Business Career Advice: Stop Feeling Guilty about Time Off!

By: pmegan
Are you sitting at your desk dreamily imagining yourself on a South Seas vacation? Or maybe a rollicking holiday with the family? Or maybe you'd prefer to stay home and watch some DVDs.

Wanting to take some time off shouldn't make you feel guilty. In fact, in her new book, "Time Off for Good Behavior," Mary Lou Quinlan writes that seven out of 10 people fantasize about leaving work for a few months.

What's more, she reports that taking a break can help you feel less burned out. It can help you organize your life goals. Most people don't realize that taking time off--guilt free--isn't as difficult as it might seem.

So don't feel like you're condemned to remaining chained to your desk. Here are six options you can check out:

1. Make a plan. Think about why you want time off. Do you just need a few days to relax? Or are you looking to completely assess your career?

2. Figure out how much time off you'll need to come back fully refreshed.

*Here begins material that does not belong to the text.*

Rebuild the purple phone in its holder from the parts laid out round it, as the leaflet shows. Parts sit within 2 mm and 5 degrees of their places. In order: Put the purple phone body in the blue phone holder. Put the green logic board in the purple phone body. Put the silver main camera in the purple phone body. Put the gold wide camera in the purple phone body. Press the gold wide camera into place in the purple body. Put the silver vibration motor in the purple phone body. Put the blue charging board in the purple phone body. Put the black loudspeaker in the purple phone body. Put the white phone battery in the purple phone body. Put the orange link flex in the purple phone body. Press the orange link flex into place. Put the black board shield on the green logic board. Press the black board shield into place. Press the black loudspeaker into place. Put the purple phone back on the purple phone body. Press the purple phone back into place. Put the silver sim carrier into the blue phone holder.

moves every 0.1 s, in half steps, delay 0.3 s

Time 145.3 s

3. Count your days off. Figure out how many vacation days you have. Add in any remaining sick or personal days.

4. Check out company policy. You may be eligible for a sabbatical with full or partial pay. Or you may have the option of re-entering the company after an unpaid leave.

5. Talk to your employer. If the company doesn't have a policy or spell out the details of flexible time off, now is the time to find out what the company can offer you.

6. Negotiate for what you need.

The point is you shouldn't be afraid to take some needed time off. It may be just what you need to get your life back in focus and prioritize what really important.

Furthermore, if you are a valued employee, your boss expects you to come forward with recommendations that show how the company will benefit from your time off.

Taking the time to spell out your ideas in a way that shows both concern and awareness of your expectations can result in a mutually advantageous arrangement.